Prestei uma atenção danada quando o pai de uma amiga contou sobre sua temporada nos confins da Amazônia, vivendo no meio do mato, e de um hábito que desenvolveu à época por lá, nos também distantes anos setenta. Me disse que sempre que comia, qualquer das refeições que fosse, dava um jeito de guardar uma parte dela. E que a aquisição desse hábito obedecera a um princípio: sua relação com o amanhã era tão importante quanto viver o hoje; ou seja, que tratava de ser previdente. Creio que eu era criança quando ouvi essa história, então não lembro se naquela época eu sabia o que significava a palavra previdente, mas devo ter entendido pelo conjunto da história.
Passados muitos anos, muitos mesmo, e tendo esbarrado no tanto de gente com projetos bem avançados deixados de lado, tarefas interrompidas já quase no fim, adiamentos sem justificativas muito consistentes daquilo que estavam prestes a concretizar, outras duas lembranças bateram à porta. A primeira: ter ouvido, não mais do pai da minha amiga, a confissão de alguém que não gostava muito de terminar nada, nem de comer um doce, nem de acabar um livro, ou melhor, que adiava ao máximo o término de tudo, simplesmente porque gostava de acordar no dia seguinte (ou às vezes no semestre seguinte) sabendo que teria com o que se deleitar, fora o prazer de ver os olhares de fome e inveja dos que conviviam com ela e haviam devorado seus próprios doces e livros no dia anterior. E a segunda, menos anedótica, de também ter escutado de outra pessoa sobre seu costume de deixar tudo ou quase tudo inacabado, pois dessa maneira teria uma espécie de garantia de que estaria vivo amanhã, considerando que só a vida é a possibilidade de novas possibilidades, portanto só aos vivos cabe terminar tarefas, obras e sobras de comida na geladeira — desde que não sejam cérebros, porque estes estão reservados aos mortos-vivos, nem precisa etiquetar o Tupperware®.
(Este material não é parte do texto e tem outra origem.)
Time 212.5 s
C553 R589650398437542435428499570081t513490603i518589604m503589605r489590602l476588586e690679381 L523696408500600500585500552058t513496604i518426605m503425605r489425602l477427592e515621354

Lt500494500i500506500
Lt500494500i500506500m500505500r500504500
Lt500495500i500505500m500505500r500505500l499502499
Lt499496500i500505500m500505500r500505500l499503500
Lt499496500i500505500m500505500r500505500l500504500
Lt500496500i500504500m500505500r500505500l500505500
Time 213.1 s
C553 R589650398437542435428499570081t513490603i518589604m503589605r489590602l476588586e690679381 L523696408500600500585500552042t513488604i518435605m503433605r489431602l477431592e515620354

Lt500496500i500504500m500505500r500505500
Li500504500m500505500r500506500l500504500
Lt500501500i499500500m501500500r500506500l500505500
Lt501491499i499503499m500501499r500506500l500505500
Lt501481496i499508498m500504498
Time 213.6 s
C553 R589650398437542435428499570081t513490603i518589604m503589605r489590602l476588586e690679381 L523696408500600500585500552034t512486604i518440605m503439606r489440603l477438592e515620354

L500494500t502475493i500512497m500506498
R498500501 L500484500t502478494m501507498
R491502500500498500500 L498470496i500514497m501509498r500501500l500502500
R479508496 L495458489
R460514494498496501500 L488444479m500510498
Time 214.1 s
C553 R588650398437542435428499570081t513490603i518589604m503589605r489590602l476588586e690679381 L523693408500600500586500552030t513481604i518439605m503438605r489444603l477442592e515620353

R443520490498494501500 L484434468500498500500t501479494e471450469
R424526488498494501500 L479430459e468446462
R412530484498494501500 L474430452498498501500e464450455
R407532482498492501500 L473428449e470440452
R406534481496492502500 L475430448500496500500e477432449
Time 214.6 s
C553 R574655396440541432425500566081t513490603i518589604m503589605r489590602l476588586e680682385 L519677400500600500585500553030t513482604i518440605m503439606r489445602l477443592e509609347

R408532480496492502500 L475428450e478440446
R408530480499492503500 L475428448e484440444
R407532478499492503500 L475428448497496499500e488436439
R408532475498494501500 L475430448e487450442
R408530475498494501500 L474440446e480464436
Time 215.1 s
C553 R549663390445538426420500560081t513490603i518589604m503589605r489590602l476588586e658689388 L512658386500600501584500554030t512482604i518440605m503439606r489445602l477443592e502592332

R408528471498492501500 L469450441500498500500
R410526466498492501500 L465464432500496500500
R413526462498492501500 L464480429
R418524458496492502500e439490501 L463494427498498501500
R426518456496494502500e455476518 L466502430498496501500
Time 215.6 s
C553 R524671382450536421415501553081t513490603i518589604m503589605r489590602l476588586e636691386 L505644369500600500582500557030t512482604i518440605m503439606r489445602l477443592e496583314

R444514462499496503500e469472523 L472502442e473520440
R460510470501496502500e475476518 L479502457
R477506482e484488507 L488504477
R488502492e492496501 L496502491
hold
Bestagens minhas à parte, cá entre nós, sem desmerecer os (nem desacreditar dos) motivos de cada um pra parar seus trens faltando quase nada pra chegarem na estação ali na frente, o que não foi dito por nenhum desses que lembrei, mas que suspeito que esteja na entrelinhas de suas frases e em letras bem miúdas, é a morte, ou melhor, a angústia frente a morte — sim, essa danada. Se preocupe não, nem vou tentar heideggeranear sobre o assunto, porque este meu substacanto não é pra isso e nem sou lá muito versado a respeito. Mas do pouco que pensei em acrescentar sobre o tema é que alguns dos vivos até fazem graça dele — al, muerto, la sepultura; al vivo, la travesura —, reservando-lhe pelo menos um dia do ano para homenageá-lo e pranteá-lo, enquanto outros se lançam de precipícios, mergulham na Fossa das Marianas ou escalam os Everestes da vida achando que enfrentar a morte é uma forma de "vencê-la" ou, imagine só, de "matá-la"; e tem também aqueles que se trancam em casa — sem perceber (ou talvez até percebendo) que morrem um pouquinho todos os dias tentando economizar a vida —, assim como há os que, com medo dela, fogem para Teerã. Id est, é gente que não acaba mais, suspeito que uns oito bilhões se virando pra lidar com a questão, cada um à sua maneira. Mas o que me importa hoje, em meio a essas lembranças tolas todas, é que há entre eles os que fazem poesia, ao gosto de tantos que raramente são eu, mas que eventualmente gosto feito Currículum, do não mais por aqui Mario Benedetti, cuja versão musicada por Juan Manuel Serrat assim termina (e este texto também):
Y cuando nada falta
Entonces usted muere
El cuento es muy sencillo
a gente cria um milhão de teorias, mas nunca chega num consenso sobre como lidar com a morte.